每一次引擎的喘息,都伴随着舱体结构不堪重负的呻吟和新的裂缝蔓延。每一次空间乱流的冲击,都让老铁的脸色更白一分,按在能量核心上的手臂颤抖得如同筛糠。阿飞双目赤红,死死盯着前方那片破碎的星云和扭曲的光线,将操纵杆几乎要掰断!眼镜则如同最精密的计算机,不断根据星芒闪烁的微弱变化和混乱的空间参数,嘶吼着修正航向!
“左转17度!避开那片引力湍流!”
“引擎功率!最大!撑住!”
“老铁!能量输出稳住!不能断!”
金子安瘫在冰冷的地板上,烙印反噬的剧痛如同跗骨之蛆,灰黑色的裂纹在他脸上狰狞蠕动。但他的意识,却死死锁定着舷窗外那点越来越清晰、越来越明亮的七彩星芒!那光芒中,他似乎能感受到一种微弱却无比熟悉的…**呼唤**?还有…**董董的气息**?

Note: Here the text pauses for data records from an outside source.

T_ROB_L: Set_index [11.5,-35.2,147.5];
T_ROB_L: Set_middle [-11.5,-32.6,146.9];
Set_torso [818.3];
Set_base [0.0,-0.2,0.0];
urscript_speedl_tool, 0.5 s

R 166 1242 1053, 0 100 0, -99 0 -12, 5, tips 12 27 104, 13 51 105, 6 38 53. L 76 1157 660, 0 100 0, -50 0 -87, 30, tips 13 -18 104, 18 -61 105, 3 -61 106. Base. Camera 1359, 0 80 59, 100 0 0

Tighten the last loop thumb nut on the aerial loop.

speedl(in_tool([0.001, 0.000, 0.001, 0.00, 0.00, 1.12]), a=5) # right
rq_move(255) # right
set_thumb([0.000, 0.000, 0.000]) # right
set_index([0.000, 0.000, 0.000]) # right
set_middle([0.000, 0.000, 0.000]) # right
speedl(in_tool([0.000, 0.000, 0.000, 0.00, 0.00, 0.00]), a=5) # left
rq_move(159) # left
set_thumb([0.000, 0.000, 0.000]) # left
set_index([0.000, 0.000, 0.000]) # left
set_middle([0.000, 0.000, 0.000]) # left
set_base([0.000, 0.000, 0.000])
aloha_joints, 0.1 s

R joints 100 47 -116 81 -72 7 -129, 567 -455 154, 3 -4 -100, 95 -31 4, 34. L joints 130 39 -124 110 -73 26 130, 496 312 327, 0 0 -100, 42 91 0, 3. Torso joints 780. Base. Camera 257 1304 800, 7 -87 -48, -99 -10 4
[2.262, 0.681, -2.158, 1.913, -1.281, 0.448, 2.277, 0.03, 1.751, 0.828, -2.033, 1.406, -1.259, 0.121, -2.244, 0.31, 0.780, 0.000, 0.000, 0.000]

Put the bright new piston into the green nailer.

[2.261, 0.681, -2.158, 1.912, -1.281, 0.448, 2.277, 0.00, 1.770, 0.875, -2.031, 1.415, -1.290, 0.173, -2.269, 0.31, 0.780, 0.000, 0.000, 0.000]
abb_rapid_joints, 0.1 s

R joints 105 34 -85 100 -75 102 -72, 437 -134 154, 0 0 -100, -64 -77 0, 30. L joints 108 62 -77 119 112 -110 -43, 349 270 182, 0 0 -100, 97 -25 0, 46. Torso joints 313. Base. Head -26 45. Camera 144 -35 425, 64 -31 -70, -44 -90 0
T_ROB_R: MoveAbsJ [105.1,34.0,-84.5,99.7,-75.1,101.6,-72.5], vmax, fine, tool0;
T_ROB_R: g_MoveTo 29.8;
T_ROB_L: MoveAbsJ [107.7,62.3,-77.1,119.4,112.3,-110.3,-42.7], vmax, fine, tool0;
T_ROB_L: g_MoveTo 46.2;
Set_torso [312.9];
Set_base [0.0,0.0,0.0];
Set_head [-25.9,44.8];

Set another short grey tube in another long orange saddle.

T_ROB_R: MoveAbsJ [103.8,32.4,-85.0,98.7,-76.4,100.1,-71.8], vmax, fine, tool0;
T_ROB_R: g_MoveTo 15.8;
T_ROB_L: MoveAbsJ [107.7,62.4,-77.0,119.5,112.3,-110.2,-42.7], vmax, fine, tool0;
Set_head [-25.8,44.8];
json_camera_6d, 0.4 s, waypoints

董董!他艰难地转动眼珠,看向旁边担架上气若游丝的女孩。她身上的裂痕似乎因为那七彩星芒的靠近,黯淡的星辉出现了一丝极其微弱的…**呼应般的闪烁**?
近了!更近了!
前方的虚数归墟景象骤然一变!
一片巨大、破碎、散发着冰冷死寂气息的星云残骸区域出现在视野中。无数巨大的、形态各异的星辰碎片如同被啃食过的巨兽骸骨,静静地漂浮在扭曲的光线里。而在这些破碎星骸环绕的中心,悬浮着一个…**令人窒息的庞然大物**!
那并非星骸,更像是一个…**巨大无比、缓缓旋转的、由纯粹的黑暗构成的…宇宙级漩涡**!漩涡的边缘,无数破碎的星辰碎片、逸散的能量尘埃、甚至扭曲的空间本身,都被那恐怖的引力无声无息地吞噬、湮灭!漩涡的中心,是深不见底的绝对黑暗,散发着让灵魂都为之冻结的冰冷与死寂!